Decision: Use self-hosted Umami (running on Iris) for web analytics.

Why:

  1. GDPR compliance: Umami in cookieless mode doesn't set cookies or process personal data, making it arguably exempt from consent requirements under GDPR Recital 173
  2. No consent banner needed for analytics: Removes the need for a cookie consent dialog for the analytics tool (we still have one for other purposes — legal copy TBD)
  3. Privacy: No data sent to Google's servers
  4. Cost: Free (self-hosted, runs on existing Iris server)

Trade-off: Less powerful than GA4 (no user journey analysis, limited segmentation). For a boutique service with low traffic, basic page views and session counts are sufficient.


Why Migration 9 is a Full Baseline?

Decision: Rather than maintaining a linear chain of 9 migrations, migration 9 is a complete schema snapshot. Migrations 1–8 are marked as applied without running them on fresh databases.

Why: During development, the schema underwent multiple major refactors. Running all 9 migrations sequentially would create intermediate states that the current application doesn't support. Migrations 1–8 create tables or columns that migrations 4–8 then drop or rename.

A baseline migration approach:

  • Fresh environments run only migration 9 (the complete schema)
  • Existing environments that have already run migrations 1–8 apply only migration 9's incremental changes
  • Avoids the "migration 3 creates a table that migration 7 drops" problem

Trade-off: New environments require a manual step to mark migrations 1–8 as applied. Documented in Database runbook.


Why Is proxy.ts a "Routing Hint" Not a Security Gate?

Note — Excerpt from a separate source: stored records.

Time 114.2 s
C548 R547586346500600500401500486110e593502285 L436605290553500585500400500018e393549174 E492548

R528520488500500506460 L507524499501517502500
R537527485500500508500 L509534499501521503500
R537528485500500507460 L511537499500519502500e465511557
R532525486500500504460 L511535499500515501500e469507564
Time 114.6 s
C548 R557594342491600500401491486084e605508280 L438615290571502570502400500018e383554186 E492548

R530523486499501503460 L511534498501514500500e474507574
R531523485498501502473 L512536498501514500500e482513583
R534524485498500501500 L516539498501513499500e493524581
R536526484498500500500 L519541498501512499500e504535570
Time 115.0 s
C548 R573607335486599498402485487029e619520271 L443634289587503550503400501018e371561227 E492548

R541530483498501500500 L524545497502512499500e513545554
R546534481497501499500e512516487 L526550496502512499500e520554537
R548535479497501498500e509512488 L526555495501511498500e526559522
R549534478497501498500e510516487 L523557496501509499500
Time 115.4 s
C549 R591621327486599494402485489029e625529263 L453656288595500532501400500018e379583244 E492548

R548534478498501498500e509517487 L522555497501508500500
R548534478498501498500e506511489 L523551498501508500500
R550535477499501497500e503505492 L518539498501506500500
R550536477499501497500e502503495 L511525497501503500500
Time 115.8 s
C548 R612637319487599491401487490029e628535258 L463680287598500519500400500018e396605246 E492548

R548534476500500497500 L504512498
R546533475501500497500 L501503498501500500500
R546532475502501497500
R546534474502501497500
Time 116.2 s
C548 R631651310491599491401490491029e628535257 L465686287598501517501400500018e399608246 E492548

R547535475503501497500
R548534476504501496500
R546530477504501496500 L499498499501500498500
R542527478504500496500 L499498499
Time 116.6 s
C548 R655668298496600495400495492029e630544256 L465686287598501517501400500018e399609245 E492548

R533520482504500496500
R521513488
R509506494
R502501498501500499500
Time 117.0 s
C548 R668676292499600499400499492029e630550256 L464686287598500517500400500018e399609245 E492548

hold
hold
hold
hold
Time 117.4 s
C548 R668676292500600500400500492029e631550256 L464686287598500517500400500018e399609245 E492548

Decision: The Next.js middleware (proxy.ts) only checks cookie presence and makes routing decisions — it does not validate sessions or enforce permissions.

Why: The Next.js Edge Runtime (where middleware runs) does not have:

  • Access to the NestJS session validation logic
  • A reliable way to query the database
  • Cryptographic session token validation without importing the full Better Auth library

Even if middleware could validate sessions, it would only be an additional layer — the API must always validate the session independently because any authenticated API call could come from a non-browser client.

Security model: Security is the API's responsibility. The middleware exists to give users the right UX (redirect to login rather than showing a blank page). A session cookie that passes the cookie presence check but is expired or tampered will be rejected by SessionGuard when the next API call is made.


Why Are Order Line Items Snapshot-Based?

Decision: When a component or service is added to an order, its price and display name are stored as a snapshot on the order item, not as a live reference to the catalog price.

Why:

  1. Price stability: Catalog prices change over time. A customer who accepted a quote for €2,500 should not see their order total change because a component's catalog price was updated
  2. Legal: Quoted prices are contractual — they must not change after the customer accepts
  3. Historical accuracy: Order history remains accurate even after catalog items are discontinued, renamed, or repriced

Trade-off: If the catalog price changes, existing order items are not automatically updated. Staff must manually update order items if a price negotiation happens after quoting.

The catalog reference (componentId, etc.) is stored alongside the snapshot for reference, but is nullable — the snapshot fields are what matter for billing.